January 6, 1956. Rehearing Denied March 5, 1956.
Fred Wright, petitioner, in pro. per.
Richard W. Ervin, Atty. Gen., and Jos. P. Manners, Asst. Atty. Gen., for respondent.
Petitioner in this habeas corpus proceeding alleges that the sentences which he is serving were improperly entered. On October 16, 1930, he was adjudged guilty, in thirteen separate cases, of breaking and entering a building with intent to commit a felony. These cases were numbered 497, 498, 499, 501, 502, 505, 506, 508, 509, 511, 513, 522 and 523. In each case he was sentenced to three years of imprisonment. In the first case, number 497, petitioner was sentenced to be "confined in the said state penitentiary at hard labor for the period of three years, from the date of your incarceration therein." In case number 498 the sentence was stated to be "for the period of three years, from the date of your incarceration therein, and after the expiration of your sentence in number 497 of this term." Each subsequent sentence used the same language as that in case number 498, but referred to the case number preceding. In spite of the use of the language "from the date of your incarceration therein" in case number 498 et seq., we think it was plainly the intention of the court that the sentences should run consecutively, each sentence commencing with the expiration of the sentence in the previous case. Petitioner, however, contends that the sentences were so vague and indefinite as to commencement date that only the first three-year sentence was lawful. He has twice escaped from the penitentiary but has served seven and one half years under these sentences. If his contention is correct, therefore, he is unlawfully held.

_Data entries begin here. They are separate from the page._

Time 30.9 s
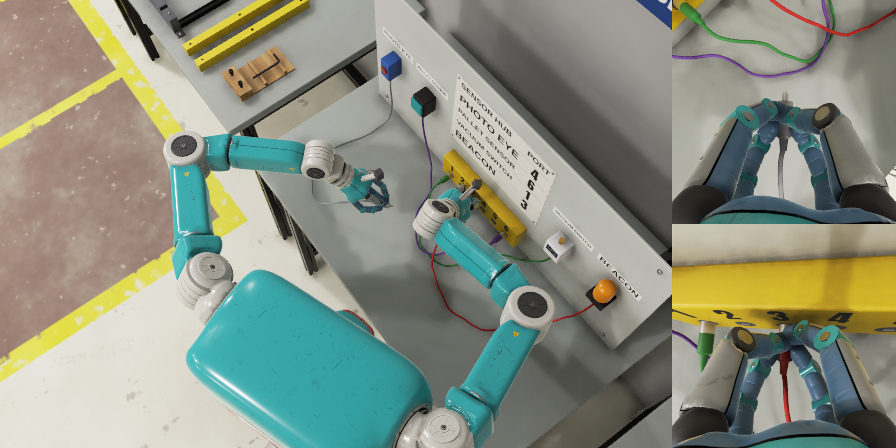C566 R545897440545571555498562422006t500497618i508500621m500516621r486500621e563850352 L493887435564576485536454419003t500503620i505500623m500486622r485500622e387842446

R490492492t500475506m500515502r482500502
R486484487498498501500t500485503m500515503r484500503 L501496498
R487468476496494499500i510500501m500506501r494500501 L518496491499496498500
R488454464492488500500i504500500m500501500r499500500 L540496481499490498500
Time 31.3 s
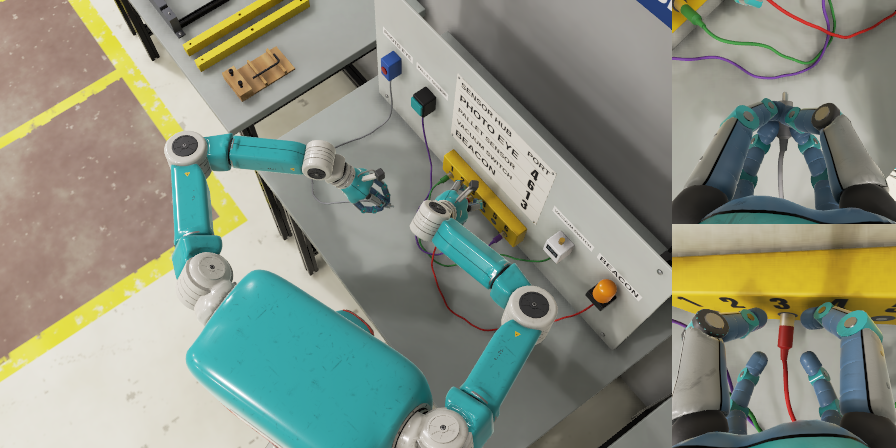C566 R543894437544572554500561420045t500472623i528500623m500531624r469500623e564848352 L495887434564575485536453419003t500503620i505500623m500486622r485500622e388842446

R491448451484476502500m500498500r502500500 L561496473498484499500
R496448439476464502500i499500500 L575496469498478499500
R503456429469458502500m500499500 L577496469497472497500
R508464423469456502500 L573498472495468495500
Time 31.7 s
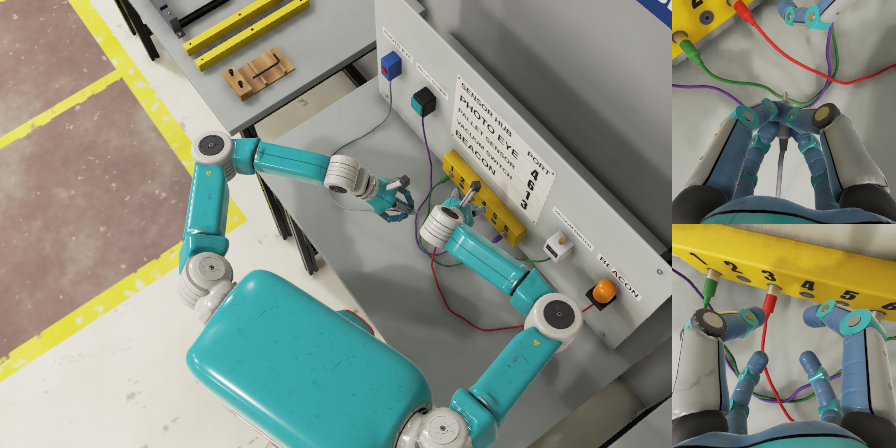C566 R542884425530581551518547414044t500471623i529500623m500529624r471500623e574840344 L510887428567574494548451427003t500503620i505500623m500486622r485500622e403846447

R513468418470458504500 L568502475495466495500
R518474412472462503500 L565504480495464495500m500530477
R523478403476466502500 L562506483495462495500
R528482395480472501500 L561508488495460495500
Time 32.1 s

Petitioner relies on Gillman v. Chapman, 150 Fla. 724, 8 So.2d 653; Lake v. McClelland, 101 Fla. 536, 134 So. 522, and Wallace v. State, 41 Fla. 547, 26 So. 713. The Lake and Wallace cases were decided upon clearly distinguishable facts and do not merit discussion upon this petition. The Gillman case, however, appears at first quite similar to the instant case. In that case two informations had been brought against the petitioner in cases numbered 1434 and 1437. Each information consisted of two counts, and Gillman, the petitioner, was adjudged guilty on both counts of each information. In case number 1434, Gillman was sentenced to nine years on the first count and four years on the second. There was no indication as to whether these sentences were to run consecutively or concurrently, and the sentences were entered before the passage of F.S. § 921.16, F.S.A., which was intended to clarify such a situation. In case number 1437 Gillman was sentenced on the first count to "Eight Years, and after the expiration of your sentence in the second count of the Information in this case #1434, this term * * *." On the second count he was sentenced to "Three Years on the second count of this Information, and after the expiration of your sentence in the first count hereof." Since it was impossible to determine whether or not the sentences imposed in case number 1434 were intended to run concurrently or consecutively, we held that the sentences in case number 1437 were void for vagueness, inasmuch as the sentences in the latter case were dependent for their starting date upon the expiration of the uncertain sentences in the former case.
In the case at bar we do not have the same situation. Case number 497 herein resulted in a single sentence of three years. The three-year sentence in case number 498 was intended to commence at the expiration of the single sentence given in case number 497. The sentence in each subsequent case was intended to start when the sentence in its predecessor case had expired. We therefore cannot say as we did in the Gillman case [ 150 Fla. 724, 8 So.2d 654] that the sentences, or any of them, are "so vague and uncertain as to be of no force and effect * * *."
It follows that the writ of habeas corpus heretofore issued in this case must be, and the same is hereby, quashed, and the petitioner remanded to the custody of respondent.
DREW, C.J., and TERRELL and THORNAL, JJ., concur.